Der Mannheimer Bachelor-Studiengang „Unternehmensjurist“ hat nach gut drei Jahren die ersten Absolventen hervorgebracht. Die Noten der drei Abschlussklausuren im Zivilrecht liegen nach Auskunft der Universität Mannheim deutlich über dem baden-württembergischen Landesdurchschnitt.

Über 30 Prozent der Studierenden erreichten mehr als 8 Punkte, auch der Notenanteil im Prädikatsbereich ist nach Auskunft der Universität außergewöhnlich. Den klassischen Jurastudiengang hatte Mannheim vor einigen Jahren umgebaut und gleichzeitig den Bachelorstudiengang Unternehmensjurist neu geschaffen (mehr …). „Das Interesse ist groß“, berichtet Studiendekan Professor Dr. Oliver Brand. „Die Nachfrage ist von 2008 bis heute kontinuierlich gestiegen. Derzeit stehen pro Jahrgang 274 Studienplätze zur Verfügung – alle voll belegt.“ Rund 1.000 Bewerber hatten sich zum laufenden Wintersemester gemeldet.

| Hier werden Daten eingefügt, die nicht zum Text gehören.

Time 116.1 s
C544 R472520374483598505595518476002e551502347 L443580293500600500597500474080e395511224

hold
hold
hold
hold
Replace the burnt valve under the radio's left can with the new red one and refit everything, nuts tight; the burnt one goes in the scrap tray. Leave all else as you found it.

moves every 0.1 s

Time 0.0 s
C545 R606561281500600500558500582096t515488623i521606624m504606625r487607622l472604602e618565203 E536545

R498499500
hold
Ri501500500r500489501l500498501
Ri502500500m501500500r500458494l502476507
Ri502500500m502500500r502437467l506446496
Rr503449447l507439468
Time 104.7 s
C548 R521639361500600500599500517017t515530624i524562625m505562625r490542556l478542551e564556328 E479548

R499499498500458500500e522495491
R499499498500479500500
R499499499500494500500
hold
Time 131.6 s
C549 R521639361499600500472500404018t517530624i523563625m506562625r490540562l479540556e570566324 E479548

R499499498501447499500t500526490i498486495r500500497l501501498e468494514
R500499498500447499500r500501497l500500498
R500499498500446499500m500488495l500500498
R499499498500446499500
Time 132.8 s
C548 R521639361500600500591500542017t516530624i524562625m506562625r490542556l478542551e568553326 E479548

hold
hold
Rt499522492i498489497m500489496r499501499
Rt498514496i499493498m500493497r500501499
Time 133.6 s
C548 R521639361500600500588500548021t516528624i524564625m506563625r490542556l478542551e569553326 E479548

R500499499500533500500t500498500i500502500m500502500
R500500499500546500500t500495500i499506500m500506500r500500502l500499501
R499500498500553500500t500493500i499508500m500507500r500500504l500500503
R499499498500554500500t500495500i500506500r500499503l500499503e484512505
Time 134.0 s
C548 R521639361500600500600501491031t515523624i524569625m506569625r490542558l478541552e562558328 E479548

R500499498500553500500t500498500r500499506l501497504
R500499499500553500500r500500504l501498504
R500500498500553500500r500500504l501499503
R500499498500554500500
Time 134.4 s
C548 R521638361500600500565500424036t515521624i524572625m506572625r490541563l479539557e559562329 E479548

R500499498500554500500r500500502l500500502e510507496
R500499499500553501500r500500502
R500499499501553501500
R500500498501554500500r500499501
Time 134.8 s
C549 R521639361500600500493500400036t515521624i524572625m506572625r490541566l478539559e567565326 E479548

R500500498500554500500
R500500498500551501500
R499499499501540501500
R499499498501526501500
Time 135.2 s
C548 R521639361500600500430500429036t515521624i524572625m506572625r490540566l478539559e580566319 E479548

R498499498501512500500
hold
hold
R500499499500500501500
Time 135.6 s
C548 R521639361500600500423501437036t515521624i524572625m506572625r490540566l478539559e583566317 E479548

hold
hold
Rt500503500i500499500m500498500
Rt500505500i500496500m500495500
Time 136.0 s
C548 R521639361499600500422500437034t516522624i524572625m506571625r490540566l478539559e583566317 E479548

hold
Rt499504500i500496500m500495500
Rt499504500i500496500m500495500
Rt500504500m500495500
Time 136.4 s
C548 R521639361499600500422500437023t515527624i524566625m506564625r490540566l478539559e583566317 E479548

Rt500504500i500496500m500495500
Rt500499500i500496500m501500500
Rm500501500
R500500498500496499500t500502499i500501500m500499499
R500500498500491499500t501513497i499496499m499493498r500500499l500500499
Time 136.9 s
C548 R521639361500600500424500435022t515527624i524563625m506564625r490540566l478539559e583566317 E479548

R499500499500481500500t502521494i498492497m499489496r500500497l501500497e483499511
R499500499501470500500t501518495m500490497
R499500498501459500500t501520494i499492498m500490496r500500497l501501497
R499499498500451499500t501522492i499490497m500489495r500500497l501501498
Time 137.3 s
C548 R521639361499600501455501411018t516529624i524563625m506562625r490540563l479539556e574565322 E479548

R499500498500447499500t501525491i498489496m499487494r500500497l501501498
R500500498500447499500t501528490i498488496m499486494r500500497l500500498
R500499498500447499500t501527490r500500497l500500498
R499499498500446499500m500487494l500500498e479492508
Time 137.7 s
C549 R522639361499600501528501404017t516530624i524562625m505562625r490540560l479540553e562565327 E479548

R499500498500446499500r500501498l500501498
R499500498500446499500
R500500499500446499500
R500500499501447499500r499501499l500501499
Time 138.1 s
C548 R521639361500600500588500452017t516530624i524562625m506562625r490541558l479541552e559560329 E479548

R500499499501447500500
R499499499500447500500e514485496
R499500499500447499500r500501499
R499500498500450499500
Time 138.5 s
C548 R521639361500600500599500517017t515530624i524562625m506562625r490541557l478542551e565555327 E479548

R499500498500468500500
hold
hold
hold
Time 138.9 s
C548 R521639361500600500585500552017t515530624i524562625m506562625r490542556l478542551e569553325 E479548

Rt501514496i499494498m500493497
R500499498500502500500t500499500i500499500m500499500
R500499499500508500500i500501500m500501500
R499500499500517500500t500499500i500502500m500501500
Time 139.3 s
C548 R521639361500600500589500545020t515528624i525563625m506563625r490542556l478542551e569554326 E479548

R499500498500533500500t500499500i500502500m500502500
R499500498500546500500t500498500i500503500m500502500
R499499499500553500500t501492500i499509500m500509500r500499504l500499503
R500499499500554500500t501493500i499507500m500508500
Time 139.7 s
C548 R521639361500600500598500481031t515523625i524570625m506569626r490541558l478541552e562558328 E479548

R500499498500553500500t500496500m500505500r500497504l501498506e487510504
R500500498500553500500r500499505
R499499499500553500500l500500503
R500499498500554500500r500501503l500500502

Das Studium besteht zu zwei Dritteln aus juristischen und zu einem Drittel aus ökonomischen Inhalten, welche die Mannheimer Fakultät für Betriebswirtschaftslehre beisteuert. Zu Beginn stehen die BWL-Anteile im Vordergrund, im zweiten und dritten Jahr sind die Jura-Veranstaltungen auch im Hinblick auf die Examensvorbereitung am zahlreichsten. Im Rahmen des LL.B.-Studiengangs absolvieren die Studierenden auch bereits den universitären Schwerpunktbereich, der zu 30 Prozent in die Examensnote einfließt.

Nach dem erfolgreichen Abschluss der Bachelorprüfung stehen den Absolventinnen und Absolventen mehrere Optionen offen. Sie können ihr Studium als reguläres Jurastudium weiterführen und die erste juristische Staatsprüfung anstreben. Dafür müssen sie nach anderthalb bis zwei Jahren noch drei weitere Klausuren bestehen. Nach Auskunft von Professor Brand haben sich drei Viertel der Absolventen für diese Fortsetzung entschieden. Als frischgebackene Bachelor können die Absolventen aber auch einen juristischen oder betriebswirtschaftlichen Master-Studiengang besuchen oder unmittelbar in das Berufsleben einsteigen.

Mit der Umstellung des juristischen Regelstudiums auf das Bachelor-Modell und der gleichzeitigen Einbindung von wirtschaftswissenschaftlichen Inhalten waren die Mannheimer Juristen Pioniere. Die im Herbst gestartete Juristenausbildung an der privaten EBS-Universität setzt auf eine ähnliche Verknüpfung von Recht und Wirtschaft. (Markus Lembeck)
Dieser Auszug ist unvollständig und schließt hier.